A Careful Control Loop

Big Picture

This book is organized around the closed loop introduced in Section 1.2: an agent senses, decides, acts, and inherits the consequence of its action as the next observation. The twelve parts trace that loop from the inside out and then forward in time. Parts I-III build the substrate (the formal interface, the mathematics of bodies and control, and the simulation stack on which everything is measured). Parts IV-V supply the two ways a policy is learned (reward-driven and demonstration-driven). Parts VI-VIII deepen the three contracts the loop must satisfy to scale (perception that recovers state, language that supplies intent, and world models that forecast consequence). Part IX recombines all of it into physical skills, Part X opens the loop to other agents and to people, and Parts XI-XII close it with evaluation, safety, deployment, and the open frontier. Read linearly and the dependencies resolve in order; read by need and the part titles below tell you where each contract lives.

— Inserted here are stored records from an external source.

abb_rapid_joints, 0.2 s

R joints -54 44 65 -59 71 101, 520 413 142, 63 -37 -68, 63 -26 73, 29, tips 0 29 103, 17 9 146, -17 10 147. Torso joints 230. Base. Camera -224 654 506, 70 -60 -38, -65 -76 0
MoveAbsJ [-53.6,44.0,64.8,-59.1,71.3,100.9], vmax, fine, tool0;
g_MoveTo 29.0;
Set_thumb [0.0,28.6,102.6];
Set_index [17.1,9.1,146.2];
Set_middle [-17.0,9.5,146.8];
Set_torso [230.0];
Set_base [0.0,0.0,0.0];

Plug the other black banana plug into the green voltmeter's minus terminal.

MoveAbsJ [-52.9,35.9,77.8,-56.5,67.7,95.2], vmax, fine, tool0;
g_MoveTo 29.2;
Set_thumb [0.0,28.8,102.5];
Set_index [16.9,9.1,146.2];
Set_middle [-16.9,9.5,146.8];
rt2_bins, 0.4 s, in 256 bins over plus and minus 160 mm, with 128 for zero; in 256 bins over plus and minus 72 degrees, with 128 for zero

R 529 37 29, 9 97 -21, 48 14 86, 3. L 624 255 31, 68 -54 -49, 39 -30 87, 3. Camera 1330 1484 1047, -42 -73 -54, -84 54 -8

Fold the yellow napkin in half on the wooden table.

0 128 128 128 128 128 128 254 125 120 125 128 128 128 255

Figure 1.8. The book expands the closed loop into twelve parts: a substrate (interface, mathematics of bodies, simulation), two learning routes (reinforcement and imitation), three scaling contracts (perception, language, world models), then recombination into skills, multi-agent and human settings, and finally evaluation, safety, deployment, and frontier.

The twelve parts and how they depend on each other

Part I, Foundations of Embodied AI (Chapters 1-3) is the part you are reading. It fixes the vocabulary: the static-versus-embodied distinction, the agent-environment interface as a controlled Markov process, and the space of system architectures from monolithic policies to modular perception-planning-control stacks. Everything later assumes this framing.

Part II, Mathematical, Robotics, and Control Foundations (Chapters 4-8) supplies the mathematics of a body that moves: coordinate frames and rigid transforms, forward and inverse kinematics, rigid-body dynamics, control for practitioners, and the sensor and state-estimation chain that turns raw measurements into usable state. This part is the prerequisite for any chapter where a real or simulated body executes a command.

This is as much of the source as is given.